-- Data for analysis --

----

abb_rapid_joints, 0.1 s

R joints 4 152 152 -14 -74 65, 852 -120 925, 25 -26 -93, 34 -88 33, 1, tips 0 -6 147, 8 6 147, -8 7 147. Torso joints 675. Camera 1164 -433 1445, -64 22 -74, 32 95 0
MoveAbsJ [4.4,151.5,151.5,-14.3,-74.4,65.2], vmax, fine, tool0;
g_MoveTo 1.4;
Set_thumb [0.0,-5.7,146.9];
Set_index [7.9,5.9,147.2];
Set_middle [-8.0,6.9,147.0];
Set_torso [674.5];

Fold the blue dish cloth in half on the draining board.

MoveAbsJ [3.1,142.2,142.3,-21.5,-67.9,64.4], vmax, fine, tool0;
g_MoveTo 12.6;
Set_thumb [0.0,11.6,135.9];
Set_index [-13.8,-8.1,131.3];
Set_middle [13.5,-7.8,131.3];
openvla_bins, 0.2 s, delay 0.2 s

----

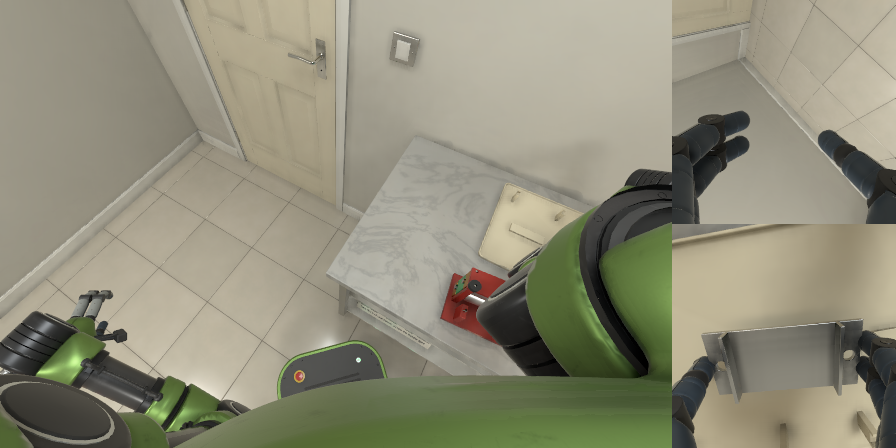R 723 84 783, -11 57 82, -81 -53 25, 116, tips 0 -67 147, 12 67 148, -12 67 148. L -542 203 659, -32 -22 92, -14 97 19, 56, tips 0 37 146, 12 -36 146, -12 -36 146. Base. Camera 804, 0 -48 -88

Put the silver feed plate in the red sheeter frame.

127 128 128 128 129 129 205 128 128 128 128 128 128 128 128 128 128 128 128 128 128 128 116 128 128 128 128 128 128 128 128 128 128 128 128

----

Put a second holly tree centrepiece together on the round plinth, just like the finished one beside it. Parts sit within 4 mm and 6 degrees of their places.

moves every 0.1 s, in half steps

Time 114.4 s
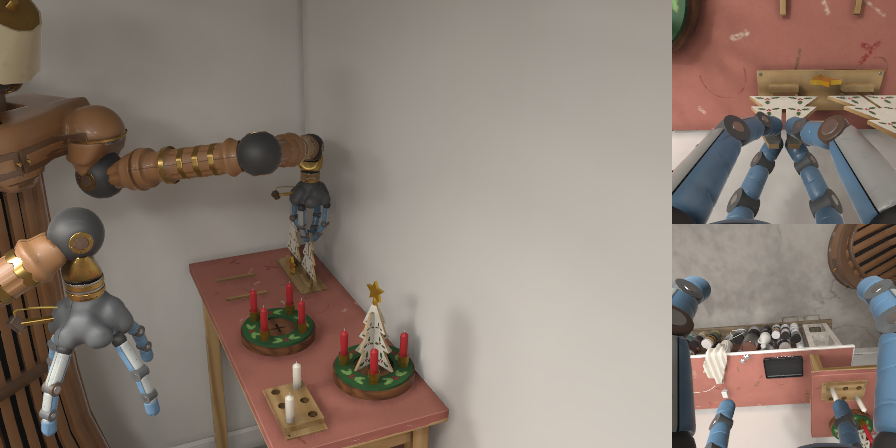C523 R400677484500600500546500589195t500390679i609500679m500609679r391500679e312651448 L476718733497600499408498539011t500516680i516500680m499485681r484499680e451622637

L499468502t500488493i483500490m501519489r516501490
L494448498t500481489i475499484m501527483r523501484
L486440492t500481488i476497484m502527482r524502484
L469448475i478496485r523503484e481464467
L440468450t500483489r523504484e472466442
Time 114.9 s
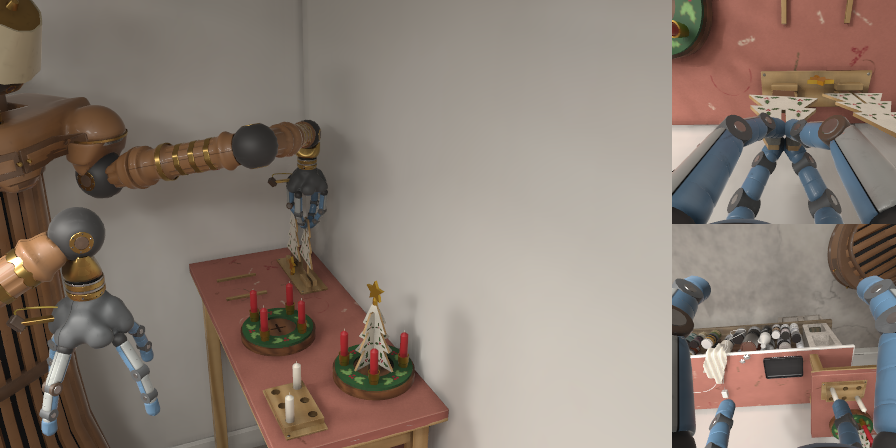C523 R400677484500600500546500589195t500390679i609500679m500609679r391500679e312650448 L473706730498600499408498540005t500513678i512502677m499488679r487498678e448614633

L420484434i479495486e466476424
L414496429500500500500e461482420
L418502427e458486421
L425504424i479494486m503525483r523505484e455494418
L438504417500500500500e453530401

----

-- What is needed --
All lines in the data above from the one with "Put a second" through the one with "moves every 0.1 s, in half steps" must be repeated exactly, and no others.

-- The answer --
Put a second holly tree centrepiece together on the round plinth, just like the finished one beside it. Parts sit within 4 mm and 6 degrees of their places.

moves every 0.1 s, in half steps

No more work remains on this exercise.